FETÖ terör örgütünün 15 Temmuz darbe girişimi ardından alınan OHAL kararının, bitiminin ardından 3 ay daha uzatılacağı bildirildi. OHAL, 19 Ekim'den itibaren 3 ay daha uzatılacak.

Numan Kurtulmuş açıkladı

Başbakan Yardımcısı Numan Kurtulmuş, Bakanlar Kurulu kararıyla OHAL'in 3 ay daha uzatıldığını söyledi.

Cumhurbaşkanlığı Külliyesinde toplanan Bakanlar Kurulu sonrasında açıklama yapan Başbakan Yardımcısı Numan Kurtulmuş, MGK'nın tavsiye kararına uyularak OHAL'in 90 gün süreyle uzatıldığını açıkladı.

OHAL'in uzatılması tavsiye kararının Bakanlar Kurulu'nda ele alındığını açıklayan Kurtulmuş, 'Halen devam etmekte olan, 21.08.206 tarihinde yürürlüğü giren ve 19 Ekim'de sona erecek olan 90 günlük OHAL'in uzatılması ve 19 Ekim günü saat gece yarısı 01.00'den den itibaren 90 gün süreyle OHAL'in yenilenmesi kararıdır.
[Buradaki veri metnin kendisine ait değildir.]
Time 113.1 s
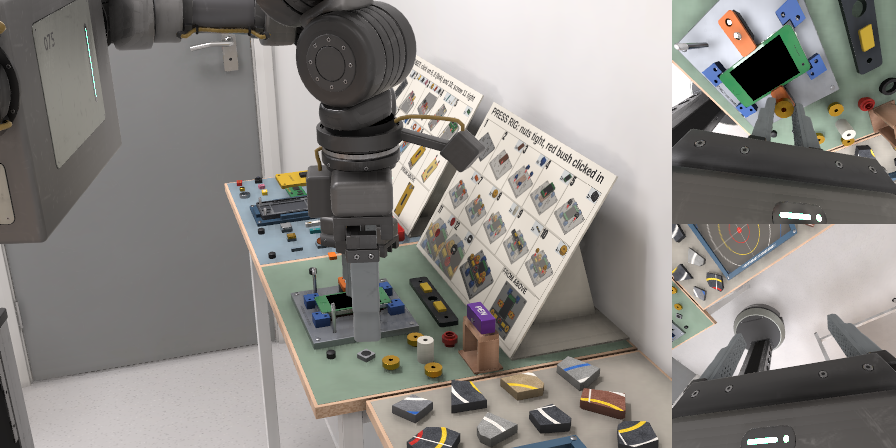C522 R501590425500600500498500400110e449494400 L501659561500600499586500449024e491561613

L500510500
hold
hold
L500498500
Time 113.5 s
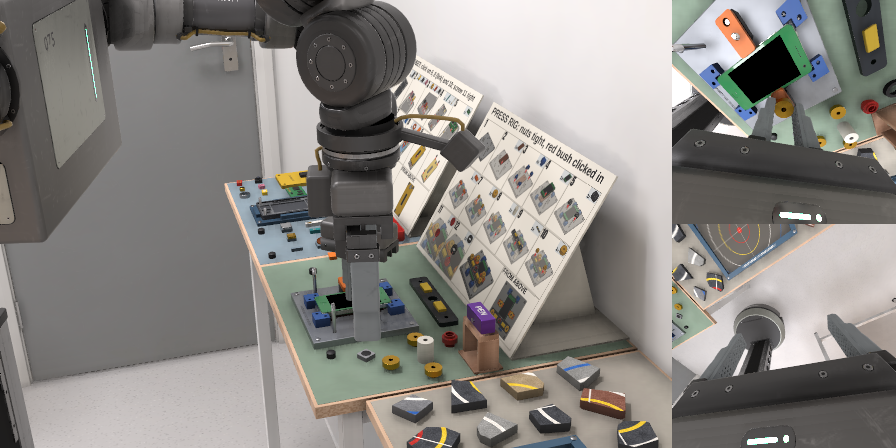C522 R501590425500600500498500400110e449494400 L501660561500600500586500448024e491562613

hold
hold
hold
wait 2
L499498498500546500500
Bildiğiniz gibi bu yöndeki karar Milli Güvenlik Kurulu'nun geçen hafta Çarşamba günü Beştepe'te yapmış olduğu toplantıda alınan bir tavsiye kararıdır. Bakanlar Kurulumuz da bugünkü 20'inci toplantısında bu tavsiye kararına uyarak OHAL'i üç ay süreyle, 90 gün süreyle uzatma kararını almıştır' dedi.
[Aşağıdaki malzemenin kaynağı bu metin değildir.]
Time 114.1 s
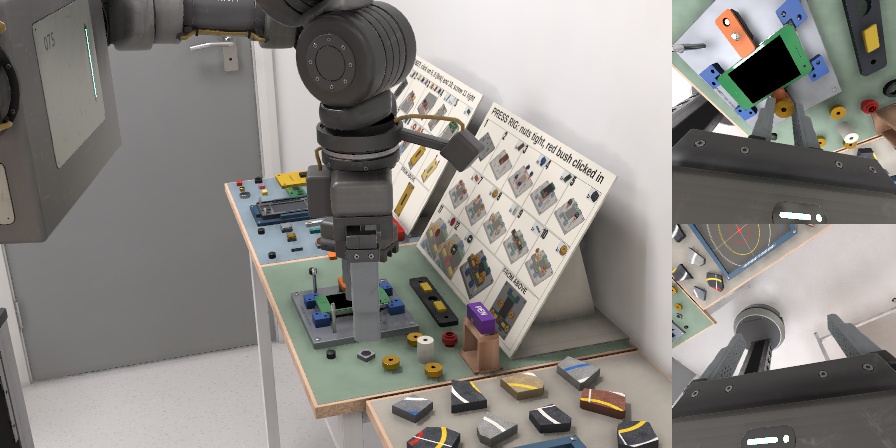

Belediyelere kayyum ataması

Başbakan Yardımcısı Numan Kurtulmuş, Bakanlar Kurulu'nun ardından basın mensuplarının sorularını yanıtladı. Bölücü terör örgütü ile bağlantısı olduğu tespit edilen veya FETÖ ile bağlantısı olduğu belirlenen belediyelere kayyum atanmasına ilişkin sorulan bir soruya Kurtulmuş, şu cevabı verdi:

'FETÖ mensubu olduğu ve özellikle PKK mensubu olduğu için yerlerine vekil atanan 30 belediye vardır. Bu belediyelerin her birisi ya teröre destek verdikleri destek dolayısıyla, bir kısmı da FETÖ örgütü ile irtibatları dolayısıyla görevden alındılar. Eğer ihtiyaç duyulursa terör örgütleri ile herhangi birisiyle irtibatlı olduğu ortaya konulan gerçek olduğu bilinen ve eldeki somut deliller ile değerlendirmesi yapılan belediye başkanları hakkında da gerekli kararlar alınır. Bu Türkiye'nin teröre karşı vermiş olduğu mücadelenin tabi sonucudur. Devletin vermiş olduğu imkanlar ile milletin vermiş olduğu oylarla iktidara gelen bir belediye başkanının, elindeki kamyonu veya iş makinasını çukur açmak için kullanması hangi ülke için kabul edilebilir bir durumdur. Bombaların, belediyeye ait araçlarla yada belediyenin taşeron firmalarının araçlarıyla taşınması hangi demokratik ülkede kabul edilebilir. Bunlar zorunluluk çerçevesinde alınmış kararlardır. Başka zorunluluklarda ortaya çıkarsa bu kararları almakta da hükümetimiz terörle mücadele bakımından asla tereddüt etmez. Aksi taktirde siz bir taraftan terörle mücadele edeceksiniz bir taraftan da kamu imkanlarını kullanan bir takım kuruluşların teröre destek vermesine göz yumacaksınız. Bu birbiri ile çelişen iki farklı tavır olur.'

İstihbarat birimleri ile ilgili çalışmaların devam ettiğini sözlerine ekleyen Kurtulmuş, 'Türkiye'de bu konu belli bir noktaya geldiği takdirde Bakanlar Kuruluna gelir. Bunun kararı alınır ve kamuoyu ile bunlar paylaşılır' diye konuştu.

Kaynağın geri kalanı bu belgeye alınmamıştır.